At this point I should probably tell you that I was meeting with Dr. Gage because I’m considering applying to him for funding to do research on how to make LifeLog, and Memexes in general, more privacy-friendly. (The LifeLog announcement explicitly invites proposals for such privacy research.) Publishing the tape would not endear me to the man who will ultimately decide whether to fund my research, so my decision not to publish it cannot be entirely disinterested.

On the other hand, publishing the tape would provide a perfect illustration of the need for the very research I want to fund, by illustrating how one person’s Memex records information that another person considers private. This is exactly the problem that the research is supposed to address. Not publishing the tape just reinforces the counter-argument that the research is not necessary because people can be trusted to respect each others’ confidences.

[In case you’re wondering, there is nothing shocking on the tape. If anything, Mr. Safire would probably find its contents mildly reassuring.]

Clearly, the shrewdly self-interested course of action for me is to write about all of these angles, without actually publishing the tape, and to throw in a gratuitous link to one of my own relevant research papers. Fortunately I would never stoop to that level.

Petition for Public Domain Enhancement Act

Larry Lessig writes:

We have launched a petition to build support for the Public Domain Enhancement Act. That act would require American copyright holders to pay $1 fifty years after a work was published. If they pay the $1, the copyright continues. If they don’t, the work passes into the public domain. Historical estimates would suggest 98% of works would pass into the pubilc domain after 50 years. The Act would do a great deal to reclaim a public domain.

This proposal has received a great deal of support. It is now facing some important lobbyists’ opposition. We need a public way to begin to demonstrate who the lobbyists don’t speak for. This is the first step.

Regardless of your position on the proper length and breadth of copyright, I hope you will agree with me that there is no reason to maintain the copyright on works that are essentially abandoned. A great many old works are simply unusable, because it would cost too much to figure out who owns the copyrights on them.
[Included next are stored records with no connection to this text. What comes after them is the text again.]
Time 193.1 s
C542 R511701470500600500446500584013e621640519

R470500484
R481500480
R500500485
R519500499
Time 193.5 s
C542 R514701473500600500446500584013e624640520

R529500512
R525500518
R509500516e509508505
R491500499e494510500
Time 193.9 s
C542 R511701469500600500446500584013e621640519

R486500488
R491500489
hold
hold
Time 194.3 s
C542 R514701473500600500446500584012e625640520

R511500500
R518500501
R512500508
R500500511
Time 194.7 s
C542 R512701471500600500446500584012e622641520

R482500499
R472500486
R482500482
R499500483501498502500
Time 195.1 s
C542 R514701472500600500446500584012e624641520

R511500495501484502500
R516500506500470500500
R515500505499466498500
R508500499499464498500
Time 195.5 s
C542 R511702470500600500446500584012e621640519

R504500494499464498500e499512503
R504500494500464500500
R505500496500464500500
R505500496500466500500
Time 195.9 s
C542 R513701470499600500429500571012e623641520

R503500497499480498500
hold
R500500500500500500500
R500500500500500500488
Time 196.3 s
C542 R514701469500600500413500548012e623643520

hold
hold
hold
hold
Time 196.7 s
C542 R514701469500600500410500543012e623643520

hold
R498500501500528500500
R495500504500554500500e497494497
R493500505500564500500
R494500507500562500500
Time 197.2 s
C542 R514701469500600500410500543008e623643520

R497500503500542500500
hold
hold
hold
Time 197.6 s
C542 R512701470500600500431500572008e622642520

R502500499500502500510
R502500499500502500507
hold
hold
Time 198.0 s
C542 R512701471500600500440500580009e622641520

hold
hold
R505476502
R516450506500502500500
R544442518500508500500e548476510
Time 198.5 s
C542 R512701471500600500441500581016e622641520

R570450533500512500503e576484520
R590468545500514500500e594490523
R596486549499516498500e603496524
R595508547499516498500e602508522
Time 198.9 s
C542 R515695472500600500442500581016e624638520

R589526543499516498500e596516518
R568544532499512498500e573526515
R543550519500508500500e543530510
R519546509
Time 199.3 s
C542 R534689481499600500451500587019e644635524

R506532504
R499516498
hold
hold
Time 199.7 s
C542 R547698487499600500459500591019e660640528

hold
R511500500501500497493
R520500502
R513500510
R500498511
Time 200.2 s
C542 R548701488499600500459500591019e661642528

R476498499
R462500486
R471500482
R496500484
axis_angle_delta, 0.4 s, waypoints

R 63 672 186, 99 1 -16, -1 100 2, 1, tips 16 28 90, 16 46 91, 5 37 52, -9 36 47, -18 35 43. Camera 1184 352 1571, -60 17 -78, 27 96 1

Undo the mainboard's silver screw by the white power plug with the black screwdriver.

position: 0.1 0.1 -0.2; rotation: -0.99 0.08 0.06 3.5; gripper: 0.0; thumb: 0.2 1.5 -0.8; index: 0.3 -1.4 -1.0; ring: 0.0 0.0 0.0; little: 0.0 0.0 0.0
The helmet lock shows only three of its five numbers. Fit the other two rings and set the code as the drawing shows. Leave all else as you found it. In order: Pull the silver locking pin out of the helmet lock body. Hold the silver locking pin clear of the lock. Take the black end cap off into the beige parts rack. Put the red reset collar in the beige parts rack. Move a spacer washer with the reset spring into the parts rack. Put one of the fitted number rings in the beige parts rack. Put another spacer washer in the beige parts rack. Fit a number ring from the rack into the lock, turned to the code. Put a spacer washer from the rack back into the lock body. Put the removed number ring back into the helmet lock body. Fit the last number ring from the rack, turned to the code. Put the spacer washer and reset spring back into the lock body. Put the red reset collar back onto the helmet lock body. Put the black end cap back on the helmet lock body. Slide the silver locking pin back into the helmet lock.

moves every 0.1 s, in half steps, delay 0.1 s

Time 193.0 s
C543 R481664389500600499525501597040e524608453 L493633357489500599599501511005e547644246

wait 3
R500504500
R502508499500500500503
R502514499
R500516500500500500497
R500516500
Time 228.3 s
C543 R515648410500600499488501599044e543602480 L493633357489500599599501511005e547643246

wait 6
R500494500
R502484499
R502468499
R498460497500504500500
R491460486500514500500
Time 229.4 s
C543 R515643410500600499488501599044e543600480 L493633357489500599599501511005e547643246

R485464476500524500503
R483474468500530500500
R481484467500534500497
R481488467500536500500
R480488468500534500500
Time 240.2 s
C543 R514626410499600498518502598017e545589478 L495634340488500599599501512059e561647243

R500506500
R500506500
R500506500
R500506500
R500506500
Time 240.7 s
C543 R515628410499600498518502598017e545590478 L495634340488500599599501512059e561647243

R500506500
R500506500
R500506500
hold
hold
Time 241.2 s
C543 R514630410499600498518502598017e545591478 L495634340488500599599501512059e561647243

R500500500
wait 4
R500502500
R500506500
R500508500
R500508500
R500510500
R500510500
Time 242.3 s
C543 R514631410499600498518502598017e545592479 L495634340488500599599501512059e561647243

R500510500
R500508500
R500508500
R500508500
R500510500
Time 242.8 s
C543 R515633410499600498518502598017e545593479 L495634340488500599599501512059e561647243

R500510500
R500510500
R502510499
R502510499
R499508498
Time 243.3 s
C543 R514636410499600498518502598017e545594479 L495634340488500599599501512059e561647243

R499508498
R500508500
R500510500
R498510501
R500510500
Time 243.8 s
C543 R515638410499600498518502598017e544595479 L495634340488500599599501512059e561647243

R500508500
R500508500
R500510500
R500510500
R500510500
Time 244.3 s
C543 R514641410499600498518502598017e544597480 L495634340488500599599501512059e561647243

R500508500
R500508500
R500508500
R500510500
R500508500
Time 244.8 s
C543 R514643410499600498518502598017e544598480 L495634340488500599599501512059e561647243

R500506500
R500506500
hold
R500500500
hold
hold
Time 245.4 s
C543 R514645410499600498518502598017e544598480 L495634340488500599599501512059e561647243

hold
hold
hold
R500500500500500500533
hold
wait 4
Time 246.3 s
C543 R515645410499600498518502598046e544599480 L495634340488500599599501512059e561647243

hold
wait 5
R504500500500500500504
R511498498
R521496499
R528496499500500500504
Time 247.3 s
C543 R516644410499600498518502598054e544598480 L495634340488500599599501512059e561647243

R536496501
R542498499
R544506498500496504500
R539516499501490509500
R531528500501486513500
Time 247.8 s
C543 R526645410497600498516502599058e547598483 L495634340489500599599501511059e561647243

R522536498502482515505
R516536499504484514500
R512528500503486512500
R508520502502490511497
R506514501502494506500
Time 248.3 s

The Public Domain Enhancement Act would put only two tiny “burdens” on copyright owners: (1) pay a fee of one dollar to maintain their copyright on any old work, and (2) register their ownership of the copyrights on old works so that potential licensees can find their owners.

The beauty of this approach is that, while imposing essentially no cost on the owners of commercially valuable copyrights, it reclaims for the public domain that vast majority of works that have no remaining commercial value after fifty years. To enter the public domain, a work has to be so devoid of commercial value that the copyright owner isn’t willing to pay even one dollar to maintain its copyright. This seems like such a no-brainer that it’s hard to see how anyone who takes cultural progress seriously could oppose it.

If you agree with me, please sign the petition.

Software Infringement Rate Decreasing

The Business Software Alliance (BSA), a prominent industry group, has announced the results of its annual study of copyright compliance by business software users.

According to BSA, 39% of business application software, worldwide, was infringing in 2002. This is down from a high of 49% in 1994. The U.S. was the most law-abiding country, with an infringement rate of 23% in 2002.

These are interesting data for the debate about music and movie copyrights. For software at least, the infringement rate is going down, and the U.S. has the lowest infringement rate. The software industry must be doing something right.